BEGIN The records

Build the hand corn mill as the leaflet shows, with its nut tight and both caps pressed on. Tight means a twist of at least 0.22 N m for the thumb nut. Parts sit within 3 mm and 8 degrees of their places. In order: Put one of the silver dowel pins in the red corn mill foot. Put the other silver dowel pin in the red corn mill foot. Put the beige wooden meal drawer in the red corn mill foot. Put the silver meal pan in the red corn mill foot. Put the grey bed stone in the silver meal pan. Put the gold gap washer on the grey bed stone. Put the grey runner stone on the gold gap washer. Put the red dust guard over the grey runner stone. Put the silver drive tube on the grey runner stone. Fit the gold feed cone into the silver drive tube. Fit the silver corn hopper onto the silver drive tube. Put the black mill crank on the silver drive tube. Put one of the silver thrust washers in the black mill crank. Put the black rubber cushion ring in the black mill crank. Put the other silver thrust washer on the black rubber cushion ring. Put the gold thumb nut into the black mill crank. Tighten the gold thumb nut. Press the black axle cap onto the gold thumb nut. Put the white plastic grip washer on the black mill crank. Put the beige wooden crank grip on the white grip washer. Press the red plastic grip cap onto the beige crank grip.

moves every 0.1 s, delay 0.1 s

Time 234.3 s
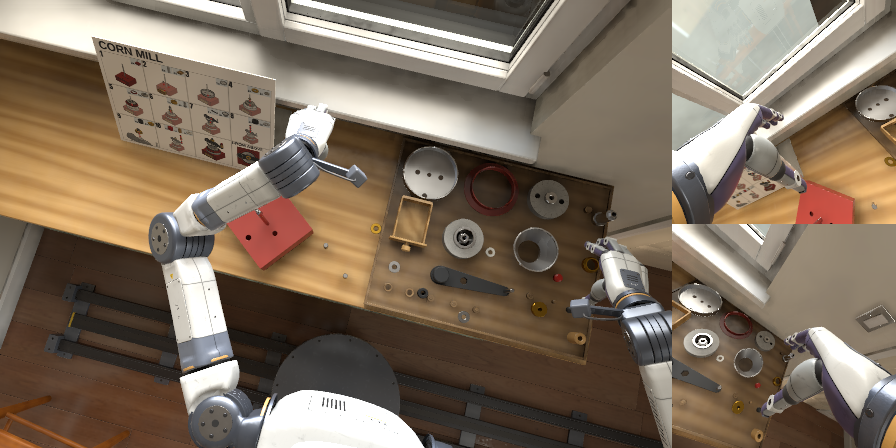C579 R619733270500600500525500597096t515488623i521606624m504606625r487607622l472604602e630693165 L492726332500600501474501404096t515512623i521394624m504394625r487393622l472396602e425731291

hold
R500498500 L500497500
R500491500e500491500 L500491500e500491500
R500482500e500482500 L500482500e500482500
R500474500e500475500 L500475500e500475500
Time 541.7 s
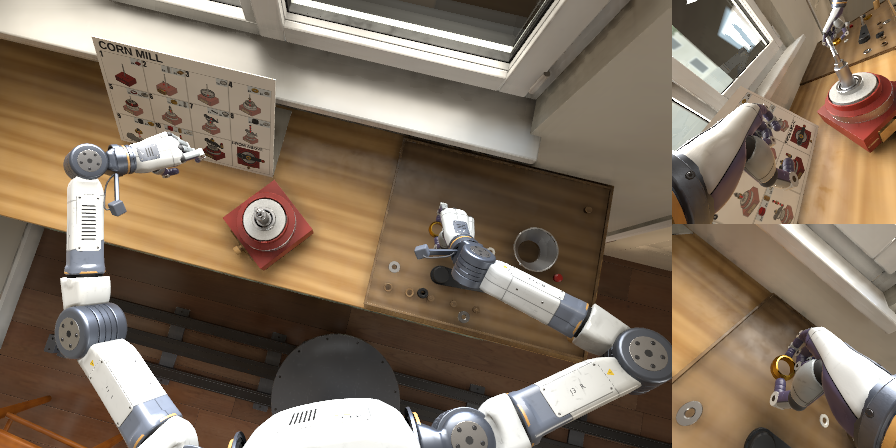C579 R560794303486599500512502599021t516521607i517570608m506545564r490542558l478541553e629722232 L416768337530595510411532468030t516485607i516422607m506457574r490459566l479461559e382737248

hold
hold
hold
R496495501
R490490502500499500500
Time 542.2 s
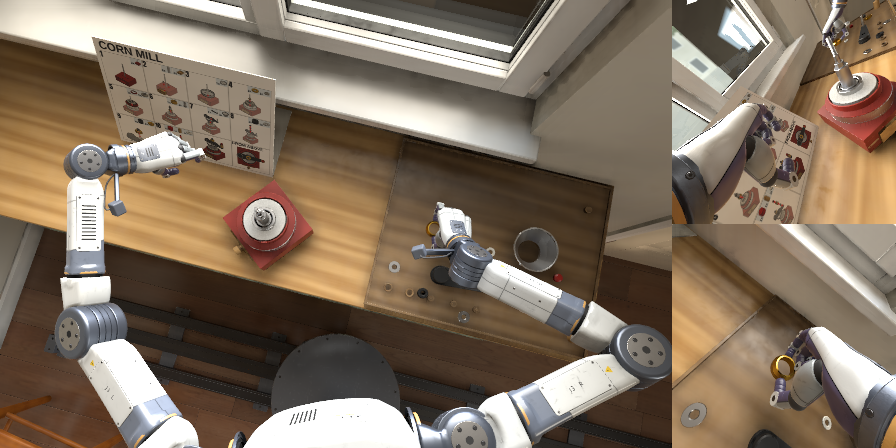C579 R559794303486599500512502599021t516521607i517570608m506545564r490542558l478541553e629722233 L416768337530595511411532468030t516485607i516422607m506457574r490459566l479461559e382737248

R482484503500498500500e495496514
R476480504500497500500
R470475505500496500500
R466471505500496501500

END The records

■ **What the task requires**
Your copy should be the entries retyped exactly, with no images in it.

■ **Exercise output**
Build the hand corn mill as the leaflet shows, with its nut tight and both caps pressed on. Tight means a twist of at least 0.22 N m for the thumb nut. Parts sit within 3 mm and 8 degrees of their places. In order: Put one of the silver dowel pins in the red corn mill foot. Put the other silver dowel pin in the red corn mill foot. Put the beige wooden meal drawer in the red corn mill foot. Put the silver meal pan in the red corn mill foot. Put the grey bed stone in the silver meal pan. Put the gold gap washer on the grey bed stone. Put the grey runner stone on the gold gap washer. Put the red dust guard over the grey runner stone. Put the silver drive tube on the grey runner stone. Fit the gold feed cone into the silver drive tube. Fit the silver corn hopper onto the silver drive tube. Put the black mill crank on the silver drive tube. Put one of the silver thrust washers in the black mill crank. Put the black rubber cushion ring in the black mill crank. Put the other silver thrust washer on the black rubber cushion ring. Put the gold thumb nut into the black mill crank. Tighten the gold thumb nut. Press the black axle cap onto the gold thumb nut. Put the white plastic grip washer on the black mill crank. Put the beige wooden crank grip on the white grip washer. Press the red plastic grip cap onto the beige crank grip.

moves every 0.1 s, delay 0.1 s

Time 234.3 s
C579 R619733270500600500525500597096t515488623i521606624m504606625r487607622l472604602e630693165 L492726332500600501474501404096t515512623i521394624m504394625r487393622l472396602e425731291

hold
R500498500 L500497500
R500491500e500491500 L500491500e500491500
R500482500e500482500 L500482500e500482500
R500474500e500475500 L500475500e500475500
Time 541.7 s
C579 R560794303486599500512502599021t516521607i517570608m506545564r490542558l478541553e629722232 L416768337530595510411532468030t516485607i516422607m506457574r490459566l479461559e382737248

hold
hold
hold
R496495501
R490490502500499500500
Time 542.2 s
C579 R559794303486599500512502599021t516521607i517570608m506545564r490542558l478541553e629722233 L416768337530595511411532468030t516485607i516422607m506457574r490459566l479461559e382737248

R482484503500498500500e495496514
R476480504500497500500
R470475505500496500500
R466471505500496501500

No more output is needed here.